15 thoughts on “Fabergé egg reunited with missing surprise in Texas

  1. ‘ELEPHANT BUTT!’ I know several who see that identical view each time they look over their shoulder and into a mirror. Sigh….

  2. @Audrey: Your friends need to make sure that -under all circumstances- enough diamonds are adorning ‘theirs‘, and it all will be fine :yes:

    Also, it may help to avoid unhelpful intake and to get moving around on fast bicycles (in the latter case -temporarily- w/o the diamonds).

  3. I always appreciate thehistoryblog.com for his informative and unique posts and article. It’s one of my favorite blogs and I am always encouraged peoples to read this blog.

    As always……….today’s story is too unique and great.Glad to read this post. Thanks for sharing this and make us part of this.

  4. Even if the subject seems like something I’m not interested in, by the time I finish reading it, I’m hooked, and I’ve learned something. Thank you.

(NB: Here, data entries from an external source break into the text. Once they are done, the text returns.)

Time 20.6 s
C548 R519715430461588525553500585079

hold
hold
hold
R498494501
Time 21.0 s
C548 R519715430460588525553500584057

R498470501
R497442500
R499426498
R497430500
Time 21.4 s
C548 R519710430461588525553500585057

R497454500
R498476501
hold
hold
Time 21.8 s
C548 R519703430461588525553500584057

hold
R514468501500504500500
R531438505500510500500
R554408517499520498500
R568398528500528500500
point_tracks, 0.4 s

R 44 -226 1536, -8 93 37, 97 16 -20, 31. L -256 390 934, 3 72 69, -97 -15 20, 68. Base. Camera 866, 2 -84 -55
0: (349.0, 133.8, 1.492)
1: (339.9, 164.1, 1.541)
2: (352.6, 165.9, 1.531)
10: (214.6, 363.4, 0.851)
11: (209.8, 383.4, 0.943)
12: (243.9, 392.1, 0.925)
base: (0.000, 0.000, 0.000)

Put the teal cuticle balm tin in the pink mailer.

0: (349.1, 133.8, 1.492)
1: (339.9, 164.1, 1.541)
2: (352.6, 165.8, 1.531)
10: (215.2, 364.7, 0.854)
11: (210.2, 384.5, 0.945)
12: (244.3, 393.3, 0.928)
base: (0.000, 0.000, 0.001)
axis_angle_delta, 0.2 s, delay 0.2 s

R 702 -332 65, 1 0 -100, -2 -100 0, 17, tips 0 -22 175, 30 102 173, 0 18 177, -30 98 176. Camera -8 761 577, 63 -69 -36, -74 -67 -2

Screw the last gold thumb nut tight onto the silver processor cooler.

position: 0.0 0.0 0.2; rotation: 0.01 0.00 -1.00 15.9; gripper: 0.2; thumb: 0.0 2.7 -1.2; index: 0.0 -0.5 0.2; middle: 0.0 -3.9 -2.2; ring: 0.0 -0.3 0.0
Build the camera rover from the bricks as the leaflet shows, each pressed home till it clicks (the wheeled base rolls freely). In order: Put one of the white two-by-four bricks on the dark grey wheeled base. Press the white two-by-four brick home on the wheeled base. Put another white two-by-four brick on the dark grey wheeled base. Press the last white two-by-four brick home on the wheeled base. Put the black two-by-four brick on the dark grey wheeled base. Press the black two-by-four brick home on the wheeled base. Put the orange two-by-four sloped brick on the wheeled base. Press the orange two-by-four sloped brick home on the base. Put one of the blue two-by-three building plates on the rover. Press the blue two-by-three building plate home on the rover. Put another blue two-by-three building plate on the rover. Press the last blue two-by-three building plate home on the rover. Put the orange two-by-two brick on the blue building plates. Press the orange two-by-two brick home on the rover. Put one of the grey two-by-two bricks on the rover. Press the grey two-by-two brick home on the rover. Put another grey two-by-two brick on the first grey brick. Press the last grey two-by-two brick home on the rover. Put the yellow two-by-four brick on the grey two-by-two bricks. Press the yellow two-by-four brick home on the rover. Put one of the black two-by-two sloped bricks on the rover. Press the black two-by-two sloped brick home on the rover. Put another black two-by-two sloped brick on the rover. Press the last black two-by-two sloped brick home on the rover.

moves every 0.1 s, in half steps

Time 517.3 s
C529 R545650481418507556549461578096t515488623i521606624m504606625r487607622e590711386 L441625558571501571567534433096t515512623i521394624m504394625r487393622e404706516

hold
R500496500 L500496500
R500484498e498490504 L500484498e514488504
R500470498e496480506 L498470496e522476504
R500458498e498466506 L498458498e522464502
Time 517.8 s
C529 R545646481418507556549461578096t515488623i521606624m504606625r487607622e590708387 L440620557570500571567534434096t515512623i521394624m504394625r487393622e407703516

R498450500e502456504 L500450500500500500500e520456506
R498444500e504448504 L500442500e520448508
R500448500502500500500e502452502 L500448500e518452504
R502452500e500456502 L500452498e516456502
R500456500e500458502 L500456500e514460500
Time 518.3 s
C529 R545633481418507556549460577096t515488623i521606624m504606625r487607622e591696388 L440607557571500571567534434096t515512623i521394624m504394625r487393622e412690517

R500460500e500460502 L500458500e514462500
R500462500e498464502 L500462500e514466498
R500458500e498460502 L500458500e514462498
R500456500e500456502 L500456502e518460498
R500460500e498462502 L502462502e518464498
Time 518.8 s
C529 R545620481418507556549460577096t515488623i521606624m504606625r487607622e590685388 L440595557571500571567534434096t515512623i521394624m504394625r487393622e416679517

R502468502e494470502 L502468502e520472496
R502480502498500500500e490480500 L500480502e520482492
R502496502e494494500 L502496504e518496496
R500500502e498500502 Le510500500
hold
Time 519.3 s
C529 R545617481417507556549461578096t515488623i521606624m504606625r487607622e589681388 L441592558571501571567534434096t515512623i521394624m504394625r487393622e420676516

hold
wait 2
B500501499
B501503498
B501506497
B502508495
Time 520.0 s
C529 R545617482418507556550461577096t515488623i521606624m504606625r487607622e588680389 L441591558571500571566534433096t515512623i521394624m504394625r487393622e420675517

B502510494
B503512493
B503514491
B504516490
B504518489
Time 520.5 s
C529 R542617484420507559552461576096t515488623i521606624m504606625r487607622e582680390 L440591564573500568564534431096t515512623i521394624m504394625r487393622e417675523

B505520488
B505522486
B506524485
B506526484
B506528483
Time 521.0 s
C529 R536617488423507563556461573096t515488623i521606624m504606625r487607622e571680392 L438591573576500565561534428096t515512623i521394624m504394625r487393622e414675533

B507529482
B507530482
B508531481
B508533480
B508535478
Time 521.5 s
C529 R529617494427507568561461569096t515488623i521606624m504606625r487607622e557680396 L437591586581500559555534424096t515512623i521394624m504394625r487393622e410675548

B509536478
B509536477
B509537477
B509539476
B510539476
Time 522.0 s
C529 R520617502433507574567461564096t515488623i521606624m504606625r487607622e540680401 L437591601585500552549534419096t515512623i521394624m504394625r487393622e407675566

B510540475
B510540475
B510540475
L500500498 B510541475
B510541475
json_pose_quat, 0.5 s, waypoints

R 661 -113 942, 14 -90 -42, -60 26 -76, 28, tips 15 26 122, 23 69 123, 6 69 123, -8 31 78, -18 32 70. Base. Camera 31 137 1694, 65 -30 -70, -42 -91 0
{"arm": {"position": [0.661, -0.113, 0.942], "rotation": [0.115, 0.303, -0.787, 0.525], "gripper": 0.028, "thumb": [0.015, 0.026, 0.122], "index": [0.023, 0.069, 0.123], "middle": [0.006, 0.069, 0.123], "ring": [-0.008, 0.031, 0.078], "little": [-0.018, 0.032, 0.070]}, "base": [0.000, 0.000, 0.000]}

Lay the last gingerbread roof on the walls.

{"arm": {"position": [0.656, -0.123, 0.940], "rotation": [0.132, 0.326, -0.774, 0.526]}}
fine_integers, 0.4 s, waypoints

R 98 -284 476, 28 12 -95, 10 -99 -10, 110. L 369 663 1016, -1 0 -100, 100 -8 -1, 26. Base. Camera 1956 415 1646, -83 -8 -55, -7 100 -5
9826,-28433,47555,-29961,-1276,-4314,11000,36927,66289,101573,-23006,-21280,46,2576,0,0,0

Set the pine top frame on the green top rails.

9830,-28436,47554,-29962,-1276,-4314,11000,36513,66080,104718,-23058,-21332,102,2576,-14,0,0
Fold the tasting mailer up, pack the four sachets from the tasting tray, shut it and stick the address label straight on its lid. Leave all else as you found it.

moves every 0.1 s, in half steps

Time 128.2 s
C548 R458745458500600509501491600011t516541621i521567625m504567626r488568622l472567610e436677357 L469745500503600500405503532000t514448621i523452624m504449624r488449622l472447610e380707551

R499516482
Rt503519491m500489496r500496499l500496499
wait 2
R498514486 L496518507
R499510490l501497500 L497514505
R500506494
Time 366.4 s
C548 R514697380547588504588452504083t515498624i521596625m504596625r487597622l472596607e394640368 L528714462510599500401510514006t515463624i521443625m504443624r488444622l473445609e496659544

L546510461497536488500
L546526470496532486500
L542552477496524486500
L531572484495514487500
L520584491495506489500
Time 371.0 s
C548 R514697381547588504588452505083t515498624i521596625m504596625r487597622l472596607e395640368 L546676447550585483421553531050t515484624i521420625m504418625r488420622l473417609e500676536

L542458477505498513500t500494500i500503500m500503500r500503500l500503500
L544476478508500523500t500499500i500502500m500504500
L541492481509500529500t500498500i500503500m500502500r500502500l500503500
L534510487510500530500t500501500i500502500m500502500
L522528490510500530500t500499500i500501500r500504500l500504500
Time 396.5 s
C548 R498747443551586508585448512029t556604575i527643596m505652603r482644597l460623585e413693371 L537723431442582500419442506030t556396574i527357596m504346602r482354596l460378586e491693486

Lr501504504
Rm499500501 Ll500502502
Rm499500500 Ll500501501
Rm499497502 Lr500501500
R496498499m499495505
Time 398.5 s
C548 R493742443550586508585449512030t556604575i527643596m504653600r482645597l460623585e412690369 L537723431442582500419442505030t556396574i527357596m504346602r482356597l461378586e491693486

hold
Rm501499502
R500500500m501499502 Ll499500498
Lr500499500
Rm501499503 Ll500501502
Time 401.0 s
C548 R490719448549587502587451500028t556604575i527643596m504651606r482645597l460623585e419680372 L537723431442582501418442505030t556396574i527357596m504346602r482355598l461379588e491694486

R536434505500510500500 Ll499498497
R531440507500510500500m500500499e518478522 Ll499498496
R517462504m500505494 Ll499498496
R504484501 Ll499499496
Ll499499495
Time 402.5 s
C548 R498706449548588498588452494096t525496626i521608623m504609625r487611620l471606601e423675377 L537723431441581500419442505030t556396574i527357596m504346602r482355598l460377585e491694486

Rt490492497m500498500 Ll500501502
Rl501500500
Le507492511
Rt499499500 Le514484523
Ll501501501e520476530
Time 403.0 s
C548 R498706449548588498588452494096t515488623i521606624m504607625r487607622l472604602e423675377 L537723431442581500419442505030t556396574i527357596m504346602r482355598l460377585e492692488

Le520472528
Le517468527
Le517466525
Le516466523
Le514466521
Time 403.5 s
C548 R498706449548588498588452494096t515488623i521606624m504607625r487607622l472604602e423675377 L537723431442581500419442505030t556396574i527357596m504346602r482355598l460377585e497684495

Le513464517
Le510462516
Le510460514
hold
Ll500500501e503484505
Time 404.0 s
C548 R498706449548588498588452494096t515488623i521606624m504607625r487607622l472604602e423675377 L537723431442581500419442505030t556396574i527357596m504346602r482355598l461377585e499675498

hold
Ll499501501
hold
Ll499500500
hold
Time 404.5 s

    This is a great story. The elephant video is so cute.
    The happy ending to this story would be if the egg and elephant stayed together.

  5. “Elephant Butt?!?”

    Shocking and shameful, Livius. The poor beast lost it’s tail and you call it “Elephant Butt”? Tsk, tsk, tsk….

    You better hope your Mom doesn’t see this. Boy, are you going to get it! Now where did I put her number?

  6. I feel sad 🙁 A real elephant had to be killed in order to make a mechanical toy to entertain a person. This just does not sound right. No matter how small it is and who made it, this ivory elephant lost its values for me because it left a big impact on nature. A real elephant lost its life, Earth was dug up for precious metals and diamonds. This was just too much. I wonder if anybody think about how much such things like this elephant cost to our planet?

  7. I NEED that elephant!!!! He’s soooooooo cute. The cutest little moving elephant I’ve ever seen!!! I think the smallest wind-up I’ve ever seen period. I’m in love.
    That egg ain’t 1/2 bad either :notworthy:

  8. The earth was dug up to grow the food that keeps you alive. As for the metals and plastics in your computer you posted with, well, you probably wouldn’t want to know what they cost. Myself I wouldn’t be surprised if this was made with ivory from a Siberian mammoth, since that would be suitably Russian. Think of the holocaust Mother Nature created which wiped out those millions of large animals in one fell swoop! Surely we ought to indict her before the bar of history; don’t you think?

  9. I’m surprised the “stone-work” effect on the tower is so crudely drawn on, rather than being cut. When you see the work done with the engine turning machines such as Holtzappfel lathes, something much more striking could have been created. I wonder if they were running out of time to finish?